I like your subtitle idea too. It's definitely better than insisting on keeping just the original title. Unfortunately, it will make for some practical difficulties with the layout of HN pages, which will be able to fit fewer articles in the same space, and it will also be problematic with RSS feeds and the like, which will often still display just one title, not a title and subtitle.


HN needs a secondary upvoter system on the displayed title for an article.

"Dear Apple" or "Requests regarding XCode and Swift/ObjC" or "Developer tooling in the Apple ecosystem"
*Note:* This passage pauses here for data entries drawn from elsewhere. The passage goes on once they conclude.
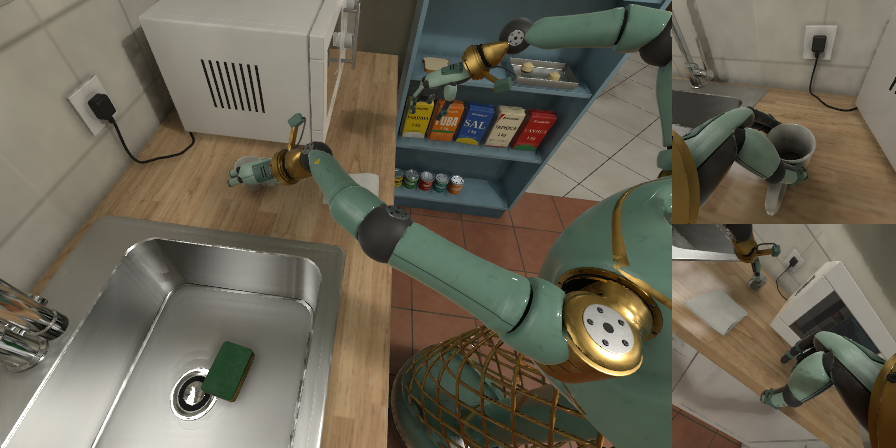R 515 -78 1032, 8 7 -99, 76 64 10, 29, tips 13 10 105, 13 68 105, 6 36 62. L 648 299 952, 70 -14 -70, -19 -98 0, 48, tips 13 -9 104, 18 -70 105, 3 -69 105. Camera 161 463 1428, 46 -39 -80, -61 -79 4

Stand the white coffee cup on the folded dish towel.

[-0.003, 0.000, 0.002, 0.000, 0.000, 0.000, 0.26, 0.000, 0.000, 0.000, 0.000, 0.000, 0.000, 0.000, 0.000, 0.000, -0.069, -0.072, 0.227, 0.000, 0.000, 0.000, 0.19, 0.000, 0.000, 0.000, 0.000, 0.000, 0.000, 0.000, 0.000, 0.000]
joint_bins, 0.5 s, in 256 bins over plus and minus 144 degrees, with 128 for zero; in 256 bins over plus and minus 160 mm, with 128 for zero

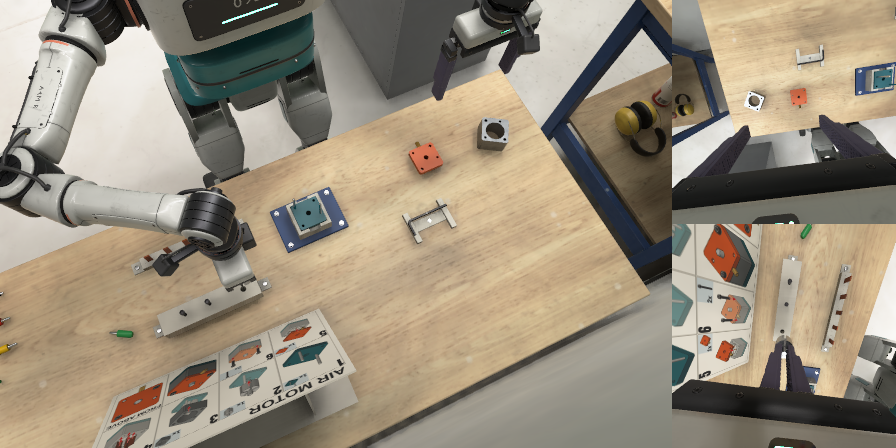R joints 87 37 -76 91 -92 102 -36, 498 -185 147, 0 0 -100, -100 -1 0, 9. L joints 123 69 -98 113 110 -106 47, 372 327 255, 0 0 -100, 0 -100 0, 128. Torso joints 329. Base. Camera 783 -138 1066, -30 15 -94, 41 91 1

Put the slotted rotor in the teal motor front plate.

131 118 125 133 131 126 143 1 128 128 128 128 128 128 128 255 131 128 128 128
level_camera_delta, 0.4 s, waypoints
Uneditorialized titles also encourages marketing via title wording. But in general, isn't this the Facebook "link as it is" vs "how would be objectively and fairly make links better" debate?
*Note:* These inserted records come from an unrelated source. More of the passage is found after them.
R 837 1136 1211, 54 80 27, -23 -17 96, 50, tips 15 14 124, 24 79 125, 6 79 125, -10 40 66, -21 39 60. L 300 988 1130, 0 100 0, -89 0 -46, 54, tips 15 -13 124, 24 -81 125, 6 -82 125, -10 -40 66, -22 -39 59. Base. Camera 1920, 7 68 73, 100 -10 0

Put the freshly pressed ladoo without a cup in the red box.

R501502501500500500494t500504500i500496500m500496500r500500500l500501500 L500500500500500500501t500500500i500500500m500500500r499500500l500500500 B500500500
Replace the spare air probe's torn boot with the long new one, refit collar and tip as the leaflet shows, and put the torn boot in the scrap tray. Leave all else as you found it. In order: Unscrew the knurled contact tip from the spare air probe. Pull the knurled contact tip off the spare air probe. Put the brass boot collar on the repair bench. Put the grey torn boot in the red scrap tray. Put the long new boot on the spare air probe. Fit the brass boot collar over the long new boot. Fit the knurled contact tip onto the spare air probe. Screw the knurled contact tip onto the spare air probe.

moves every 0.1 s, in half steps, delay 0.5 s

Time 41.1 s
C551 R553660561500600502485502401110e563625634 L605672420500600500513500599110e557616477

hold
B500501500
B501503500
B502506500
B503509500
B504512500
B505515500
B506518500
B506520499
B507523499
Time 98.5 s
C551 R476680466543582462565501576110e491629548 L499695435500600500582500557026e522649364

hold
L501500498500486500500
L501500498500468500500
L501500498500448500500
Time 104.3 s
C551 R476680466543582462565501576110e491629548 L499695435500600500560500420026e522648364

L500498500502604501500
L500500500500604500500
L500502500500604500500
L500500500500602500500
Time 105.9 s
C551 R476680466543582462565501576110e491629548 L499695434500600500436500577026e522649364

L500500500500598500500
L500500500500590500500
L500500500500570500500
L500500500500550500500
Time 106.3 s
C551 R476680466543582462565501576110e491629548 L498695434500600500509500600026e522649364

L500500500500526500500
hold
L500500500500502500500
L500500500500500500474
Dear Apple - Xcode feature requests and bug reports (@dang)


Yet, oddly, not a single reference to a radar report that people can try to support.

Is this a manifesto, or an attempt to get a bunch of Apple developers to put their email addresses on a list as part of someone's marketing campaign for iOS-focused dev tools?


Especially given the length as well. It's a small, short list of issues that users of XCode/Apple Developer tools have. Why is this #1 on the front page?


Because it's by far one of the most annoying issues every developer has with Apple now. It's so frustrating to see the syntax highlighting and auto completion engine crash continuously as you try to figure out what line causes it just so you can rewrite it the more verbose way for the engine not to choke. You may think this has to be a beta version or a newly introduced bug, but no, these issues have been there in the official release for at least 1 1/2 years now. It got better over time, yes, but it's still far from being where it should be.


> it's by far one of the most annoying issues every developer has with Apple now

Every developer on an Apple device who actually makes apps for Apple devices. There are a lot of devs on Macbooks who produce server applications that run on Linux, possibly more than create iOS or macOS apps.


Whoops, yeah that's what I meant to say


1 1/2 years? Uh since day 1 of swift at least. Granted it was beta then but you couldn't go 45 seconds without losing syntax highlighting.


Xcode is 14 years old and Swift is a new language with no baggage that really only needs to target iOS and has new APIs for graphics and more. Seems more likely their goal would be a much-more simplified IDE for iPads that anyone can learn that can only publish to iOS.

They also stopped making computer monitors and routers last year and haven't updated most of their computers in years.

Best reason to host WWDC outside of SF this year is so it won't be a building full of Xcode developers lol!